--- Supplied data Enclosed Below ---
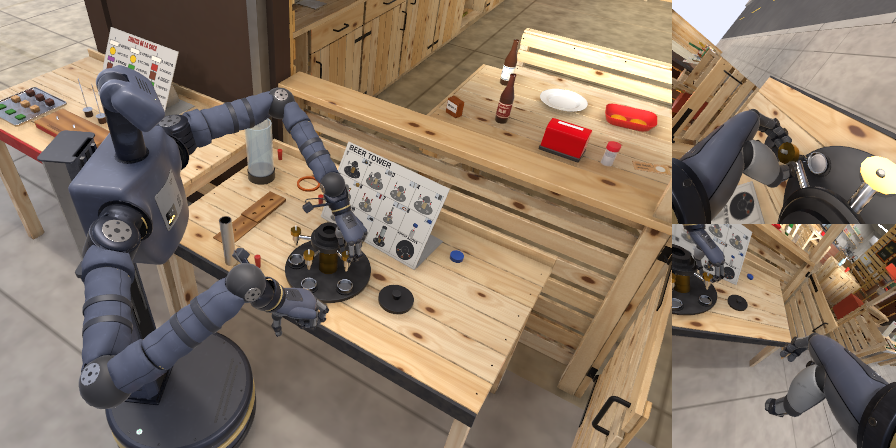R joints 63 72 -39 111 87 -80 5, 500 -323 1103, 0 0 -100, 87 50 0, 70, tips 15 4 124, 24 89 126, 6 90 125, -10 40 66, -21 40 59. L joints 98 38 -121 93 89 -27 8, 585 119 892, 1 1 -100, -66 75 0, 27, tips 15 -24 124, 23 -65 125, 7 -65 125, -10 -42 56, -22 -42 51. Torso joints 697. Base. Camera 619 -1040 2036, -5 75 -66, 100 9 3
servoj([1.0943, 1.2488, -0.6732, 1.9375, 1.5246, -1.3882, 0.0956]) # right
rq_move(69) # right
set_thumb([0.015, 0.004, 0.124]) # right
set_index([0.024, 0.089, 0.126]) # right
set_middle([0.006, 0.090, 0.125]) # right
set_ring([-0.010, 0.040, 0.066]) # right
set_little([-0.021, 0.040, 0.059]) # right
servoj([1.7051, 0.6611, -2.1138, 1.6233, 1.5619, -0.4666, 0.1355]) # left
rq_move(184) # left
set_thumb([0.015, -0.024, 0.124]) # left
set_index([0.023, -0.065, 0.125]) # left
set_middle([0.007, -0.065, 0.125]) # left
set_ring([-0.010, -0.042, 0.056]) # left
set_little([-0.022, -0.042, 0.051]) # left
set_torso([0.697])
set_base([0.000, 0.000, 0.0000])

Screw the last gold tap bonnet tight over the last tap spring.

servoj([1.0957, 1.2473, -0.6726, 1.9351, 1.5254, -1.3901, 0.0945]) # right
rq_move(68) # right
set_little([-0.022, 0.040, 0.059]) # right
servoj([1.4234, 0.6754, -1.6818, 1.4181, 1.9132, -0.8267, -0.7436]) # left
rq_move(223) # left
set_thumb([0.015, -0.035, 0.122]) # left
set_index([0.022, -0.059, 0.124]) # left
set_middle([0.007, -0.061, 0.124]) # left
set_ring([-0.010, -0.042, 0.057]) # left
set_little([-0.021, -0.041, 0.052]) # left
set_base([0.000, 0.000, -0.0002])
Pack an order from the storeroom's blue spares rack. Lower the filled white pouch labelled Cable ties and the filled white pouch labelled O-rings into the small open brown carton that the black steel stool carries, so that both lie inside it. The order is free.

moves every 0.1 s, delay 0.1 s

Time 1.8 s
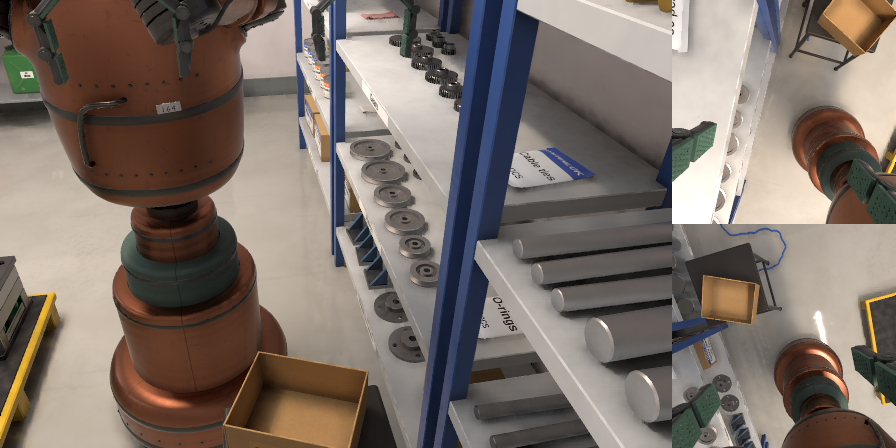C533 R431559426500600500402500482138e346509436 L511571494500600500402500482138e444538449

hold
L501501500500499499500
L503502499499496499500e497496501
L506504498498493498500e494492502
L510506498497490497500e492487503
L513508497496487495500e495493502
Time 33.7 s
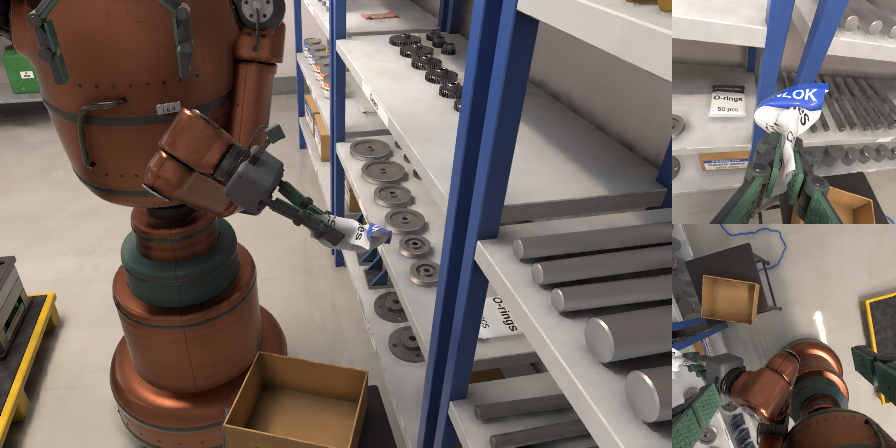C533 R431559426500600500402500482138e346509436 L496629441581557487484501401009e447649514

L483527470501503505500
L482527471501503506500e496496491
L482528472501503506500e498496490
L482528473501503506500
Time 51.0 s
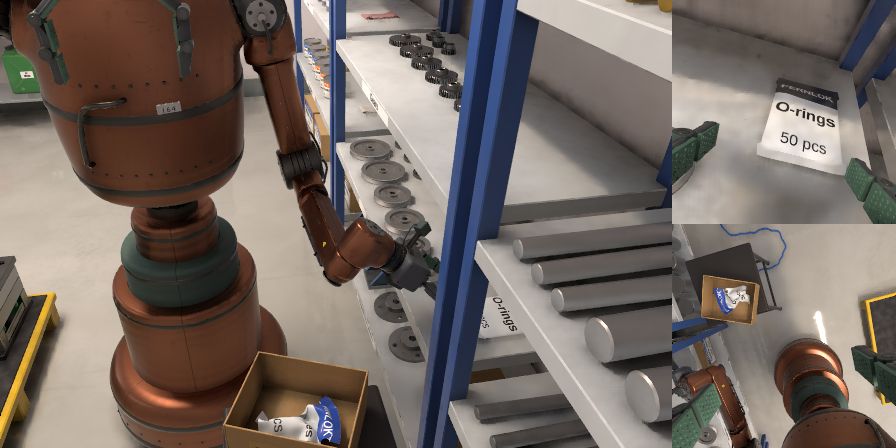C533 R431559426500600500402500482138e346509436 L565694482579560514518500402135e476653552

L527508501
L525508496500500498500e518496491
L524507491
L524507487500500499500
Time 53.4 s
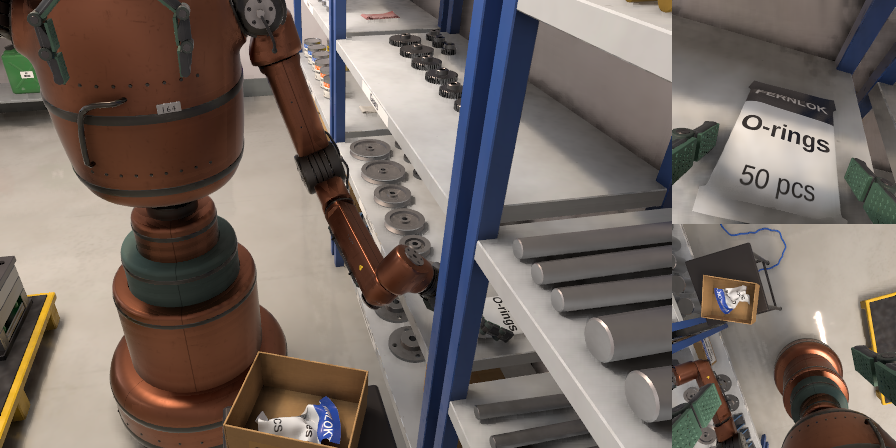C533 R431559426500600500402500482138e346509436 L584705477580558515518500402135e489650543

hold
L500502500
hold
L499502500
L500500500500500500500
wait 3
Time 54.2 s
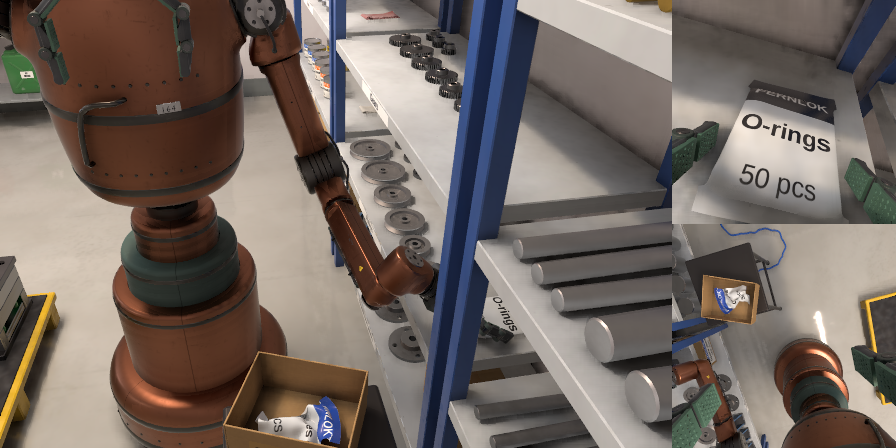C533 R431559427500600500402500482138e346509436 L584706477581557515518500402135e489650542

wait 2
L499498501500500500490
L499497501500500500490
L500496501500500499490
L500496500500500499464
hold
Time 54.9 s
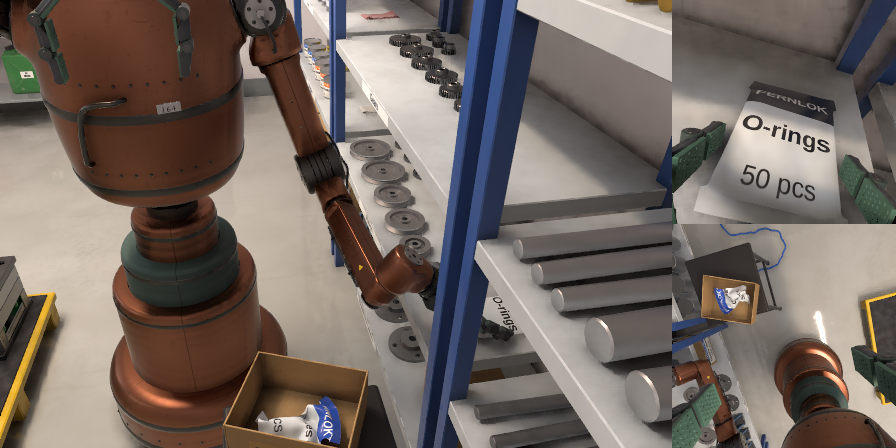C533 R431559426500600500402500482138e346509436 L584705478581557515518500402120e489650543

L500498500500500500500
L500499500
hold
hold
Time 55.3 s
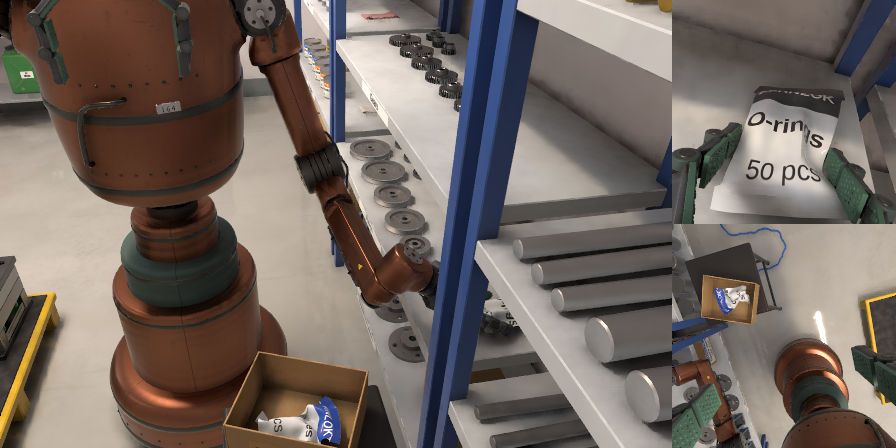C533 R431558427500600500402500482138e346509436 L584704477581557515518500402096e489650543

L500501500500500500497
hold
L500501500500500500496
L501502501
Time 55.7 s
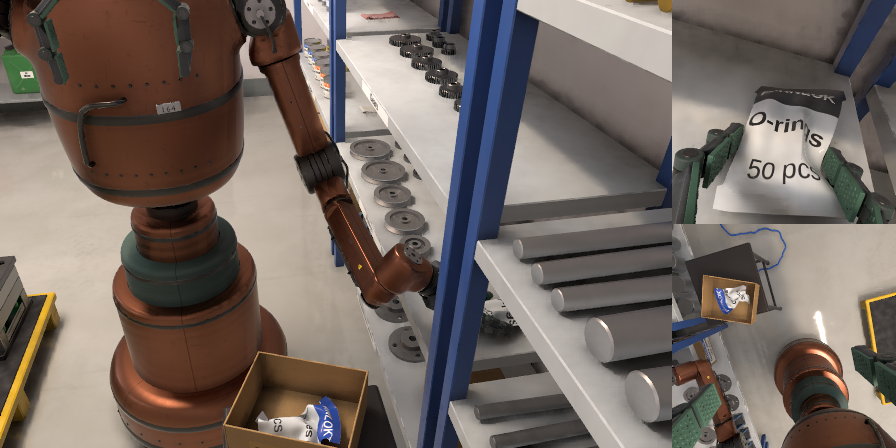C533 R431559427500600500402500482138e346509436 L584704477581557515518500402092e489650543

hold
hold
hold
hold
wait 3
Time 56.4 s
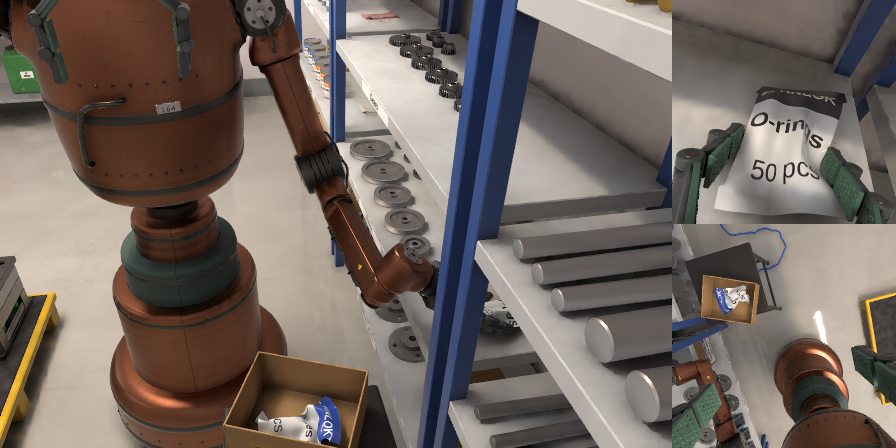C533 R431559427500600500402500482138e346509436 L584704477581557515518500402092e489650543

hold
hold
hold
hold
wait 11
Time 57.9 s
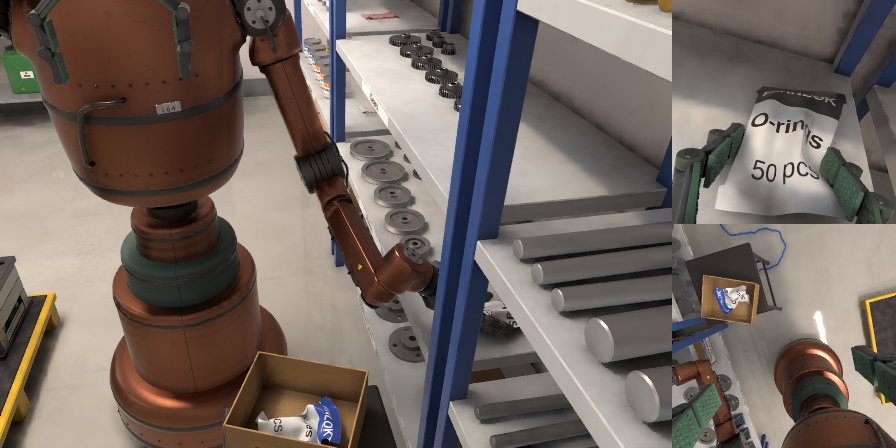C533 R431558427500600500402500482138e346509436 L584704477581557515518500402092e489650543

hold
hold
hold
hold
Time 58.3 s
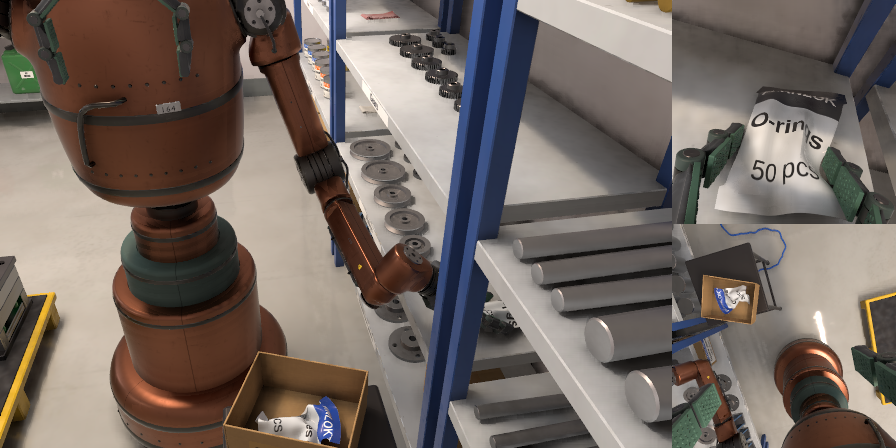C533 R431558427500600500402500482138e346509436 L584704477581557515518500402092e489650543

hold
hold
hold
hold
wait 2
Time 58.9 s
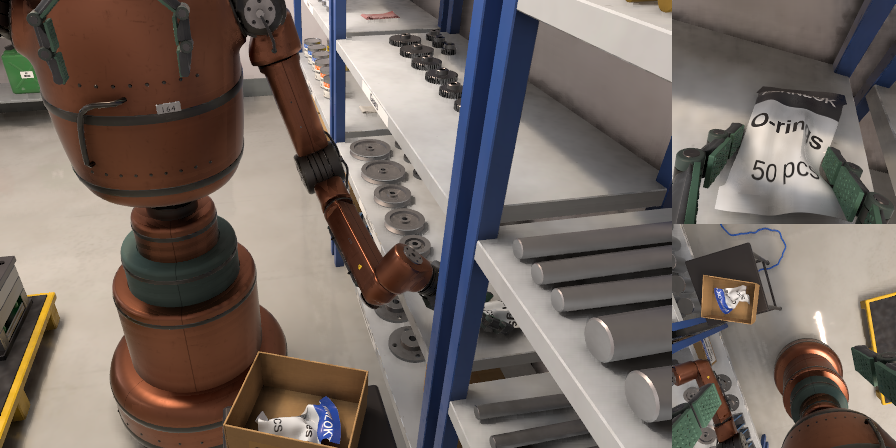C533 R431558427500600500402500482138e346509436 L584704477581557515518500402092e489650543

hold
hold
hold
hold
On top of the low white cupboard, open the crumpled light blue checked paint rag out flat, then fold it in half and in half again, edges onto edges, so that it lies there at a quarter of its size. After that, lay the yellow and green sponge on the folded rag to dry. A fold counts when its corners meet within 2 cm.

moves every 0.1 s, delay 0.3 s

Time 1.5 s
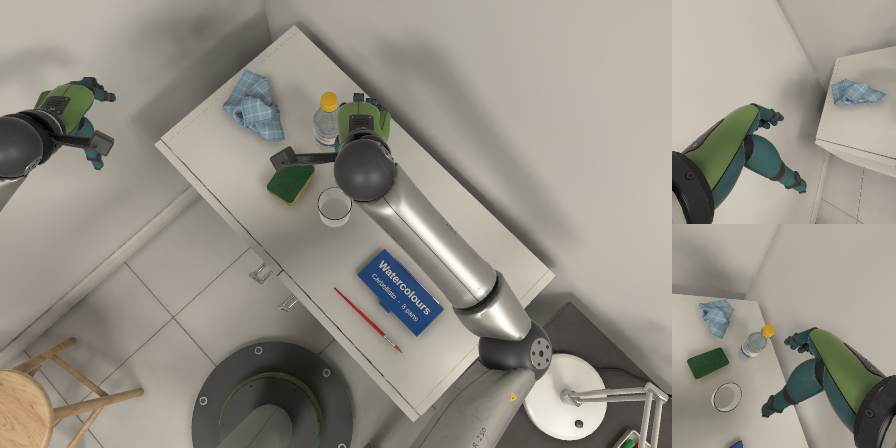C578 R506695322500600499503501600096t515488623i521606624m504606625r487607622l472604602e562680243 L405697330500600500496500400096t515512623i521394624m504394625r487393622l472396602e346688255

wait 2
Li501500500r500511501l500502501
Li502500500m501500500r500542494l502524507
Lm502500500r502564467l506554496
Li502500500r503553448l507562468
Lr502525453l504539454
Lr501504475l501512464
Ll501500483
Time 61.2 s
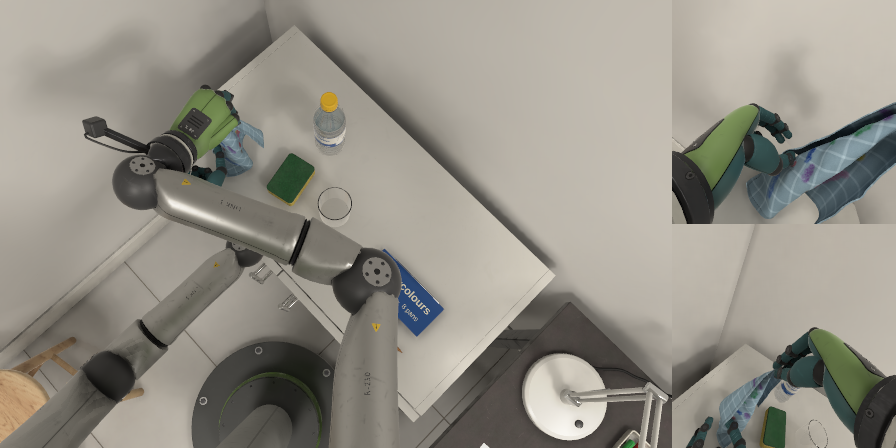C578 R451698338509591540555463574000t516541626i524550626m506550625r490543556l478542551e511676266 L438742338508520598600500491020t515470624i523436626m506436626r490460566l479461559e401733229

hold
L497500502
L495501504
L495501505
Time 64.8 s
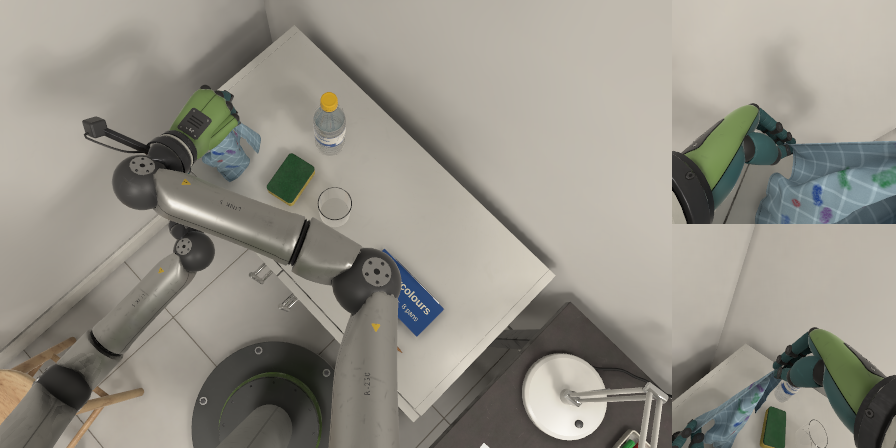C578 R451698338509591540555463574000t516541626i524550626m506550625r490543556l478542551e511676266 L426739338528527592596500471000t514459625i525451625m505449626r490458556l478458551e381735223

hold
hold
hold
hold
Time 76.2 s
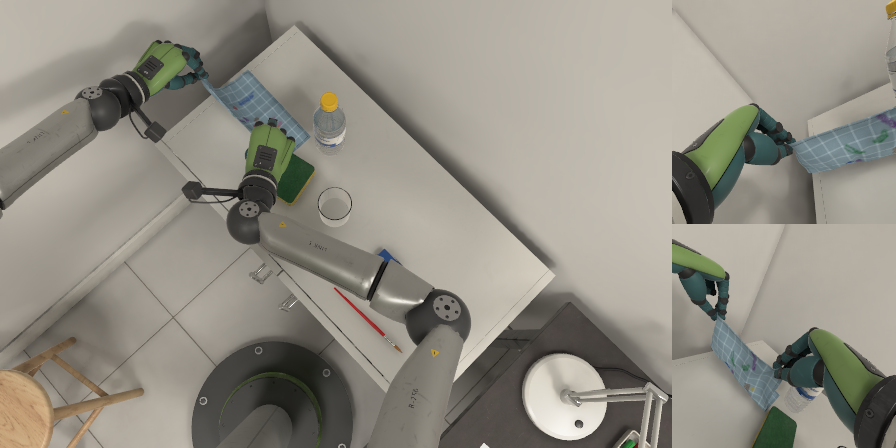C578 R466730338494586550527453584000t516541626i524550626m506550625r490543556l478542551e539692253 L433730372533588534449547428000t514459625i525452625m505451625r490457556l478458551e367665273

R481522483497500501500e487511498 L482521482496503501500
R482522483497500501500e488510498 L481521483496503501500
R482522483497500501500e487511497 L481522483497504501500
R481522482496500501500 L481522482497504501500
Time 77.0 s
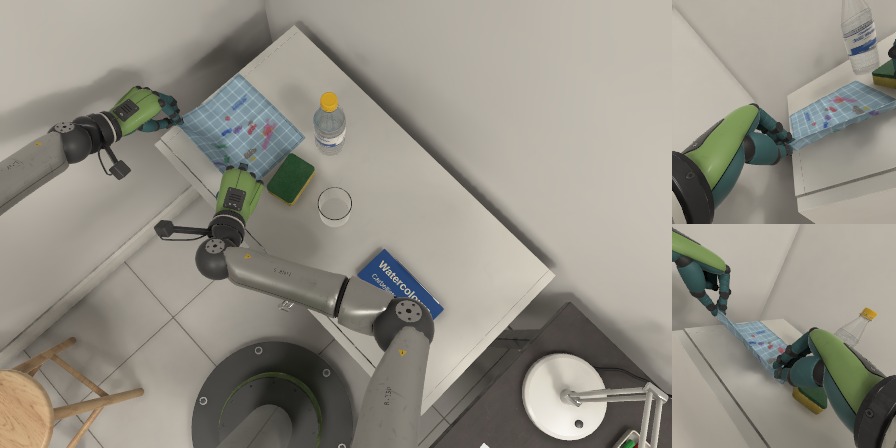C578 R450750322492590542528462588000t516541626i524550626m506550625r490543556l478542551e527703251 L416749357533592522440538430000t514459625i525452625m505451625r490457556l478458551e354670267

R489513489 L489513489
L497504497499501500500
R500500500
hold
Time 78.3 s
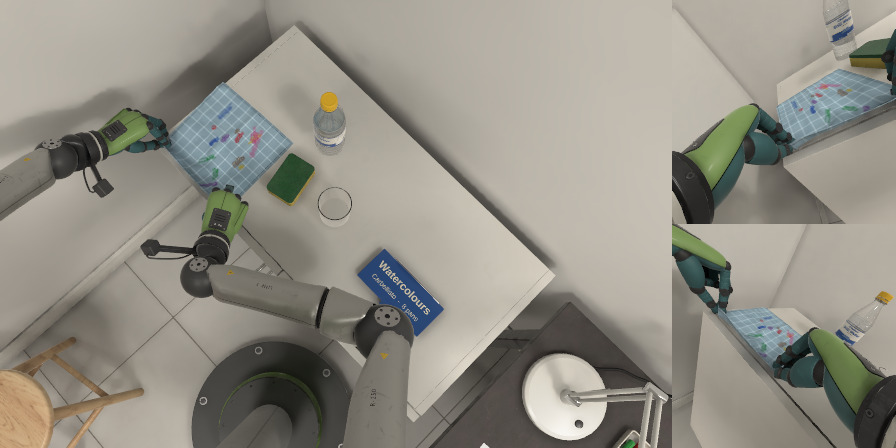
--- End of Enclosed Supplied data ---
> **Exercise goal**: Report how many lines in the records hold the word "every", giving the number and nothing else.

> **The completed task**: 2